Parménide et l’être
Qu’est-ce que le vide ? Tout commence avec une tautologie énoncée par Parménide d’Élée qui traumatise encore de nos jours notre manière de penser : « L’être, est et le non-être n’est pas ». En effet, si l’être changeait, explique-t-il, il deviendrait ce qu’il n’est pas. Il participerait donc du non-être. Ce qui est impossible, puisque le non-être n’est pas. Parménide en conclut que l’être est unique et immuable, donc intemporel. Le monde changeant que nous observons n’est que l’apparence fugace d’un monde réel qui, lui, ne connaît pas le moindre changement. La thèse éléate de la négation du non-être allait bien évidemment susciter plusieurs réactions.
Empédocle d’Agrigente
Par exemple, le système d’Empédocle d’Agrigente [1] nie l’existence du vide. Il sauve néanmoins les apparences en remplaçant l’Un invariable de Parménide par une réalité quadruple (feu, air, eau et terre). On définit ainsi 4 éléments (selon la terminologie de Platon et Aristote). Ces éléments se trouvent être « racines de toutes choses ». Chaque racine accusant la propriété parménidienne de l’invariance quantitative. Ils sont associés de manière très intime à ces racines. Leur rôle est d’apporter l’impulsion nécessaire au mouvement sans lequel toute création serait impossible.
Empédocle considère également deux « causes productrices » complémentaires expliquant la transformation des racines : l’Amour et la Haine. L’Amour réunit le multiple en un. Tandis que la Haine divise l’un en multiple. L’Amour règne sur le Sphairos, c’est-à-dire la sphère de ce qui est intelligible. La Haine règne pour sa part sur le Cosmos, c’est-à-dire le monde sensible.
Il y a un problème dans cette philosophie soulevé par Aristote de Stagire. C’est celui de savoir si le stade du tout unifié de la Sphère et celui de la multiplicité du monde divisé existent alternativement. Ou bien alors, existent simultanément. Avec existence permanente d’un ordre et d’une harmonie immuables – l’Un – derrière la structure du monde en devenir.
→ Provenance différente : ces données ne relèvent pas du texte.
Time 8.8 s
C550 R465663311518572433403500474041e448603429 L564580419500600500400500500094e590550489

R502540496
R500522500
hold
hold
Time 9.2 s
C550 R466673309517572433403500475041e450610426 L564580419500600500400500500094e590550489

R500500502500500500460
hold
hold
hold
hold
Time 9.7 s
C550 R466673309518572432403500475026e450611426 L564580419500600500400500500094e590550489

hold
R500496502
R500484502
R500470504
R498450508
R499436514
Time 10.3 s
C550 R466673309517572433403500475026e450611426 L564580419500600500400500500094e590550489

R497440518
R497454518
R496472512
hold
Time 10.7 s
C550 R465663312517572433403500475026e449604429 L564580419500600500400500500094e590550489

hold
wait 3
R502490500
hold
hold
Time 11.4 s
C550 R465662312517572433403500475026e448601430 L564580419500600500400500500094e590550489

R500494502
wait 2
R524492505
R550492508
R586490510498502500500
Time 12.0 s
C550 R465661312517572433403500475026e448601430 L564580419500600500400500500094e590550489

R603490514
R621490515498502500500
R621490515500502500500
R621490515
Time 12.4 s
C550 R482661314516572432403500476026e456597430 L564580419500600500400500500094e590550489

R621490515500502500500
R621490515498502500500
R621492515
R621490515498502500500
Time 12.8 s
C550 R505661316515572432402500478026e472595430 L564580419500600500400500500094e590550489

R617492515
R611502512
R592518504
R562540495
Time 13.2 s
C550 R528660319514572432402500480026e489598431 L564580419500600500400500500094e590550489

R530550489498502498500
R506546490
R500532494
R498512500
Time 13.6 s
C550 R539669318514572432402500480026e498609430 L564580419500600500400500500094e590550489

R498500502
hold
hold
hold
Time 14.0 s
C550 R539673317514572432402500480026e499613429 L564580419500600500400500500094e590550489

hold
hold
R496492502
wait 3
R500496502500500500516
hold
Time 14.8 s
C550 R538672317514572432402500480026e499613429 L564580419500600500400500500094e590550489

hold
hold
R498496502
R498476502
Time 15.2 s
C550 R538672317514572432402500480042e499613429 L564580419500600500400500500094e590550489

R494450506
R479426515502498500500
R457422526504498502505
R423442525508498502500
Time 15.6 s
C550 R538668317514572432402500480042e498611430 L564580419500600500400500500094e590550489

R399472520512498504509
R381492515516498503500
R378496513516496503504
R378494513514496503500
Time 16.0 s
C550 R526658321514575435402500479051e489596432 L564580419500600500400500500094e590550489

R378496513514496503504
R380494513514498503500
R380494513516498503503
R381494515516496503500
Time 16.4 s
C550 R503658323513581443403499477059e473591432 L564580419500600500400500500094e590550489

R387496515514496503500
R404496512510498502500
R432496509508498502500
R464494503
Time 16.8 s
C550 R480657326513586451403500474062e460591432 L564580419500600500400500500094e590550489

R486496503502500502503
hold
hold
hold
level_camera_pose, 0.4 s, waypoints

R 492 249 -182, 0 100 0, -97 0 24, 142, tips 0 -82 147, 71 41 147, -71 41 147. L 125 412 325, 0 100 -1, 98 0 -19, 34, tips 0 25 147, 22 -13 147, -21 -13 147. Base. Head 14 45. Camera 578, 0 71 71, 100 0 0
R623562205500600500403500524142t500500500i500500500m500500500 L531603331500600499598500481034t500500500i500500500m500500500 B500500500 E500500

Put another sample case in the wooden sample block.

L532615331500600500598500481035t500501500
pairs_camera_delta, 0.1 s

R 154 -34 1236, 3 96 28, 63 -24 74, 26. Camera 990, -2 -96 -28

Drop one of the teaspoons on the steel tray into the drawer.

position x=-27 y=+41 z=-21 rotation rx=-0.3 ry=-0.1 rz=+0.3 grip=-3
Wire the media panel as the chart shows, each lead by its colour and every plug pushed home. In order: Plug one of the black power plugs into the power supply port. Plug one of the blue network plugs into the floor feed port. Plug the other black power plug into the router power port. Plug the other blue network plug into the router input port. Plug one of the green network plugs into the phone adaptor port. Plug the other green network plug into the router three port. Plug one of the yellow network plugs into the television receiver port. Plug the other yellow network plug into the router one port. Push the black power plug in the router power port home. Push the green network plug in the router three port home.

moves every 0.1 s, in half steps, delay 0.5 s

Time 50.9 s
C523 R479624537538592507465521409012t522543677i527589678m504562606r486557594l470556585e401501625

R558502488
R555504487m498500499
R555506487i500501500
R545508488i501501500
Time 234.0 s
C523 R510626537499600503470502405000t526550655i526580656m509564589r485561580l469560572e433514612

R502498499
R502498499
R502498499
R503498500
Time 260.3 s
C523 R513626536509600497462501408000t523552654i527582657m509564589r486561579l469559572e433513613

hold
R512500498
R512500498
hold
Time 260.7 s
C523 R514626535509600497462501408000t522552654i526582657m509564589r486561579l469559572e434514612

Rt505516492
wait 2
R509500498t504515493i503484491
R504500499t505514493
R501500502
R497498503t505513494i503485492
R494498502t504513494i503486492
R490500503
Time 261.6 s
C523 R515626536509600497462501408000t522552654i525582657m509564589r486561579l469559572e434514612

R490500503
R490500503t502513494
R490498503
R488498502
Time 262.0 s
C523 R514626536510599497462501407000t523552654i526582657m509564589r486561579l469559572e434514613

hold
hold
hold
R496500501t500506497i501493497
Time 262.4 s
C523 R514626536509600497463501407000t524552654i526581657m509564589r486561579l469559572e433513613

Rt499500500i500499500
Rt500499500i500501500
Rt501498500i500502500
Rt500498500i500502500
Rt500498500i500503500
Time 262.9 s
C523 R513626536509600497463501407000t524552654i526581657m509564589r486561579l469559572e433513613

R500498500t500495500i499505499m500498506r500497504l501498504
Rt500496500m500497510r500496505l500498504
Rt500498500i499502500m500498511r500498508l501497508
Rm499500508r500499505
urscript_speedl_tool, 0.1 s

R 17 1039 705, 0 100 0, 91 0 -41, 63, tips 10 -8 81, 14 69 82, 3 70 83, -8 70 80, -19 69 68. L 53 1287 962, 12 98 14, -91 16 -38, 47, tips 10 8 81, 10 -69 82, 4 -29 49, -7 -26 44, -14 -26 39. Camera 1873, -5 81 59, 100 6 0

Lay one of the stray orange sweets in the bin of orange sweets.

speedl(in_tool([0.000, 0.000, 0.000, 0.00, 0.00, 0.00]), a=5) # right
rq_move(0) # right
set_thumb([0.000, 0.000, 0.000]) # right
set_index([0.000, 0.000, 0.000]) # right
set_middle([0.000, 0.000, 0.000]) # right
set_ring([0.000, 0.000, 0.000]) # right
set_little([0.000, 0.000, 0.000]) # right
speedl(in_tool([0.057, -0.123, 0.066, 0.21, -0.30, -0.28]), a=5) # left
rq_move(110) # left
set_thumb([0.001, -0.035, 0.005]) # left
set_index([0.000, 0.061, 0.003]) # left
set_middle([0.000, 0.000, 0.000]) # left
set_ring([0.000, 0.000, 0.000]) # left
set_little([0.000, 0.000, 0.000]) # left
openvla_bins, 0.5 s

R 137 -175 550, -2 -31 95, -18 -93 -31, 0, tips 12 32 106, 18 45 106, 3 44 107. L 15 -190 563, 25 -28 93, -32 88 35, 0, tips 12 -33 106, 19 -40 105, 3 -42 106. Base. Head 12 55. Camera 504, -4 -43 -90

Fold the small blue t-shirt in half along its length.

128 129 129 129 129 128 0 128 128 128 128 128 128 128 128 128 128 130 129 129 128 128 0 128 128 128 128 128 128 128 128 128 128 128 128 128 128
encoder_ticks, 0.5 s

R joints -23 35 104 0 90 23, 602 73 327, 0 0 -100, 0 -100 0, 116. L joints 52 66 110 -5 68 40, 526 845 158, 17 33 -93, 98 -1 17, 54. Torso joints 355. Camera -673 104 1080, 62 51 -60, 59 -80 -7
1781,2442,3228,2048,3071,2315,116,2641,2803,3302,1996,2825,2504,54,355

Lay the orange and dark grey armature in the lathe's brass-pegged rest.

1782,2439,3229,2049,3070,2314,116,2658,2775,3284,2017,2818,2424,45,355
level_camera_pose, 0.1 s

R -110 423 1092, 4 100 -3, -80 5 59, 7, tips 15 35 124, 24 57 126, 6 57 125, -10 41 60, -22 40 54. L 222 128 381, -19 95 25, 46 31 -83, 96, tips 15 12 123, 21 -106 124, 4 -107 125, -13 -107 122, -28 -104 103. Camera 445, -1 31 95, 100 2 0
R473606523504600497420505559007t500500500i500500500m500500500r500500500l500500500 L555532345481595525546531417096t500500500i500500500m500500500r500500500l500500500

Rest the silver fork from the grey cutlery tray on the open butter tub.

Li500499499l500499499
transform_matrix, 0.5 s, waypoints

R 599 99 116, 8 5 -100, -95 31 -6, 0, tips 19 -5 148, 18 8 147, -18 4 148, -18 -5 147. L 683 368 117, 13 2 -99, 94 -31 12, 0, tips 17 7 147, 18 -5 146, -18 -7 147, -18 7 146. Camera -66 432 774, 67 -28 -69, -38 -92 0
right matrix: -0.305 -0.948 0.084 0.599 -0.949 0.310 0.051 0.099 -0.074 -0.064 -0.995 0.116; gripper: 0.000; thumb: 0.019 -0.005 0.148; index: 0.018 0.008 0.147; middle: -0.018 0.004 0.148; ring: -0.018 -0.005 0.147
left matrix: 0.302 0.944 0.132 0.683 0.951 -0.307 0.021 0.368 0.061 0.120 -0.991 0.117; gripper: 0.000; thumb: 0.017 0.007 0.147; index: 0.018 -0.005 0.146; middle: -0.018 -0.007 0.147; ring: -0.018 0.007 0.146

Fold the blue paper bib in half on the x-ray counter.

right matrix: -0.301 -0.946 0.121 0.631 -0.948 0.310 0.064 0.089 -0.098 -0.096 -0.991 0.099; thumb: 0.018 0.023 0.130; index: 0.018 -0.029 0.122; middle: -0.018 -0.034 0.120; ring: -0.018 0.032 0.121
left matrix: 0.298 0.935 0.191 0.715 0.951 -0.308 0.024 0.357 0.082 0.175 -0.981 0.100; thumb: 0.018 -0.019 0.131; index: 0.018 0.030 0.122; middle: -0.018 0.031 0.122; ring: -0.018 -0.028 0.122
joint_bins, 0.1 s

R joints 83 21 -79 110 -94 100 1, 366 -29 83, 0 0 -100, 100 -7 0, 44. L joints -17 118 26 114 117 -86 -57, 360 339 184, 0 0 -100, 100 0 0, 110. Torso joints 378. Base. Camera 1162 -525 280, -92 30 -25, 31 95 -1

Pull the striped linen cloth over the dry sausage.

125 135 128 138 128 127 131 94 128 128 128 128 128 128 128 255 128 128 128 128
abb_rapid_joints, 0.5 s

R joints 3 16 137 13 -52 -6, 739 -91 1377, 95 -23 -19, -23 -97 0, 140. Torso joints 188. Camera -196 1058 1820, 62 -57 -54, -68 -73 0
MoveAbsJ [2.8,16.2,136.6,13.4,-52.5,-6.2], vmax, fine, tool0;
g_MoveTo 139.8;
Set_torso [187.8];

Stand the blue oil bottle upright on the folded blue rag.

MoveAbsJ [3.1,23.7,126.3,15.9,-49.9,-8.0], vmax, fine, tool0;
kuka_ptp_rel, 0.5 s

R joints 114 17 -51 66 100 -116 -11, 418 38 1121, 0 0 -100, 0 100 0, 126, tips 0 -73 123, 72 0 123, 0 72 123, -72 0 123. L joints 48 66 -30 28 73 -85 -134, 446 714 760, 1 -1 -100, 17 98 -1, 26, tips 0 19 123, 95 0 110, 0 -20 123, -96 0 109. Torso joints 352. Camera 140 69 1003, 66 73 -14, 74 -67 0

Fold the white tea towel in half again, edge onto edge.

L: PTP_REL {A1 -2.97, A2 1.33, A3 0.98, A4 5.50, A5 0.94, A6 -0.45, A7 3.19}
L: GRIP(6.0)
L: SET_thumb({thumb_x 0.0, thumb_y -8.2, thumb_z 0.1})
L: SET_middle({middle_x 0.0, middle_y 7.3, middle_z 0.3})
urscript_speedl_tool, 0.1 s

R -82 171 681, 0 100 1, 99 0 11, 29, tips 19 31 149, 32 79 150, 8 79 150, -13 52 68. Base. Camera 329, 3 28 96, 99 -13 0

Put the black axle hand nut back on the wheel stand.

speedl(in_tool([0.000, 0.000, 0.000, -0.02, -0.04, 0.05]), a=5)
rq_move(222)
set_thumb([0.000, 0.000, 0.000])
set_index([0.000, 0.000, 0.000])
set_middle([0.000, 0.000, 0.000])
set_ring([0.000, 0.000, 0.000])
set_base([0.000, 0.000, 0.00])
On retrouve donc ici l’interprétation néoplatonicienne.
Zénon d’Élée et Leucippe de Milet
Zénon d’Élée allait se charger de riposter à ces réactions contre la thèse de l’Un parménidien. Il utilisa pour cela ses fameux paradoxes démontrant l’impossibilité du mouvement. Et, donc du vide, puisque sans vide, il ne peut y avoir de mouvement. On voit donc que le problème de l’origine du mouvement était l’une des préoccupations majeures de la physique grecque présocratique. Tous sont hantés par la question de vie ou de mort de l’univers puisque le monde continue visiblement à fonctionner malgré l’usure continuelle liée au mouvement des choses.
Pour résoudre ce problème crucial, Leucippe de Milet va répondre à l’éléatisme en accordant l’existence au non-être. Ainsi, sa philosophie distribuait les propriétés de l’être sur une pluralité d’atomes infiniment nombreux. Ces atomes étaient libres de se mouvoir dans le vide illimité. Leucippe refusait, en dessous d’une certaine limite, de formuler une hypothèse restrictive sur la forme et la taille des atomes. Ceci a pour conséquence directe l’existence réelle, dans son univers infini, de toutes les formes d’atomes que la pensée peut concevoir. Cela entraîne donc la nécessité de grouper cette quantité infinie de corpuscules en un nombre infini de mondes.
Anaxagore de Clazomènes
Anaxagore de Clazomènes va comme Leucippe supposer que ce n’est pas la restitution des énergies qui assure une présence cosmologique illimitée. Toutefois, contrairement à Leucippe, il veut conserver la représentation d’un monde unique. Un monde qui ne se répète pas dans le temps et dans l’espace comme chez Empédocle. Afin de récupérer les pertes subies par le monde, il fallait donc, pour le faire durer, faire appel aux ressources inépuisables de l’infini. Toutefois, cet infini ne pouvait être celui de Leucippe. Au contraire, il se devait de tenir dans les bornes d’un monde unique et fini.
C’est pour cette raison qu’Anaxagore ne plaça pas les ressources du devenir cosmique dans l’impossibilité physique d’atteindre le terme de l’infiniment grand comme chez Leucippe. Il le plaça dans un infini de petitesse. De manière à trouver la cause de la durée illimitée de l’existence cosmique dans l’impossibilité physique d’atteindre le terme de la progression dans l’infiniment petit.
Références
[1] A. Stevens, « La physique d’Empédocle selon Simplicius », Revue belge de philologie et d’histoire, 67 (1989) 65-74.
[2] C. Mugler, « Le problème d’Anaxagore », Revue des Études Grecques, 69 (1956) 314-376.